The agent takes into account this feedback for its future actions,
The objective of the agent is to maximize its reward and thus to select the best course of actions, the policy, for maximizing the cumulative reward over time. If the environment is known, this is a planning problem, whilst if the environment is unknow, this is a learning problem.
In the latter case, the agent balances the trade-off between the exploration, i.e., obtaining more information on the environmemt and rewards, and the exploitation of the information already collected for optimizing the rewards.
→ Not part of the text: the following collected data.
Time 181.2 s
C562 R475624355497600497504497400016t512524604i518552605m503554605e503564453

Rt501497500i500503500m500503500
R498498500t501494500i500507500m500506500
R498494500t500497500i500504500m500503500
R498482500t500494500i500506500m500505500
RL methods are often computationally intensive. However, the recent emergence of DeepSeek-R1 (2025), which utilizes RL and operates with fewer resources than state-of-the-art large language models (LLMs), is likely to enhance the adoption of RL methods.
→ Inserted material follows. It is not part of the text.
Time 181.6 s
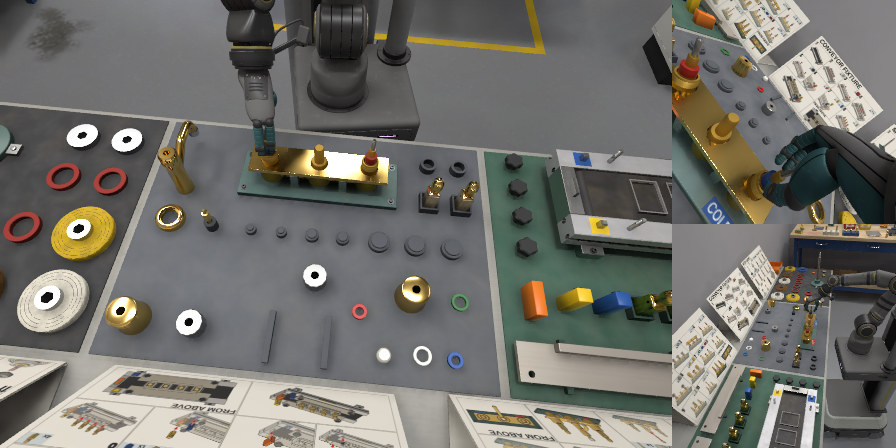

The standard framework for formalizing the reinforcement learning is the Markov decision process (MDP), defined by $M=(\mathcal{S,A,P},r,\gamma )$ where $\mathcal{S,A}$ are respectively the state space and the action space, which might be infinite, $r : \mathcal{S\times A} \rightarrow [0,1]$ is the reward function, i.e., $r(s,a)$ is the immediate reward upon choosing the action $a \in \mathcal{A}$ while in the state $s \in \mathcal{S}.$
The probability transition kernel is defined as $\mathcal{P}: \mathcal{S \times A} \rightarrow \Delta(S)$, where $\mathcal{P}(s^{'}|s,a)$ is the probability of transiting from state $s$ to state $s^{'}$ when $a$ is selected; $\Delta(S)$ is the probability simplex over $\mathcal{S}$. In the generative case, the probability transition kernel $\mathcal{P}$ is empirically estimated from the data.
The model is Markovian since the transition and reward probabilities depend only on the current state $s$ and not the entire history of states and actions. Usually, the number of states $|\mathcal{S}|$ and actions $|\mathcal{A}|$ is finite: this is the tabular case.
A deterministic policy $\pi$ is a mapping $\pi: \mathcal{S}\rightarrow \mathcal{A}$.
The objective of the agent is to find the optimal policy $\pi^\star$ maximizing the value function $V^\pi(s)$ , which is the expected discounted total reward starting from the initial state $s^0=s$ , i.e.,
\begin{eqnarray*}
\pi^\star &:= &\arg \max_\pi V^\pi(s),\\
V^\pi(s)& := &E \Big[ \sum_{t=0}^\infty \gamma^t r(s^t, a^t)\big | s^0 = s \Big ].
\end{eqnarray*}
The corresponding action value function $Q^\pi: \mathcal{S\times A} \rightarrow \mathbb{R}$ of a policy $\pi$ is defined
as
$$
Q^\pi(s,a) := E \Big [ \sum_{t=0}^\infty \gamma^t r(s^t, a^t) \big | (s^0, a^0)=(s, a) \Big ],
$$
$\forall (s,a) \in \mathcal{S \times A}$. There exists an optimal policy $\pi^\star$ that simultaneoulsy maximizes $V^\pi(s) \; \forall s \in \mathcal{S}$, and $Q^\pi(s,a) \; \forall (s,a) \in \mathcal {S \times A}$.
This MDP framework is flexible enough to deal with several configurations, e.g., off-policy RL where data logged from a different policy are used in the exploration step, but rigorous enough as it allows to assess the reliability of the results, e.g., we can estimate confidence intervals for the rewards. Furthermore, this setup allows to provides guarantees on the reliability of the algorithms used for estimating the optimal value function $V^\star := V^{\pi^\star}$,
or optimal action value function $Q^\star := Q^{\pi^\star}$. In particular, new results show that the minimum sample size for achieving the minimax sample complexity is $ N \geqslant O\left(\frac{|\mathcal{S}||\mathcal{A}|}{1-\gamma}\right)$.
This MDP framework has been extended to the non-tabular case, with a very large number of states, and/or continuous states.
For that purpose, the authors resort to kernel function approximation, already studied by Farahmand
et al. (2016) and Long
et al. (2022). Long and Han (2022) introduce the perturbational complexity $\Delta_\mathcal{M}(\varepsilon)$ which indicates whether the RL problem can be solved efficiently, in terms of sample complexity, i.e., without being affected by the curse of dimensionality. Furthermore, $\Delta_\mathcal{M}(\varepsilon)$ is the lower bound of the estimation error for the RL-type algorithms they propose. Long and Han (2023) provide an exhaustive survey on the non-tabular case.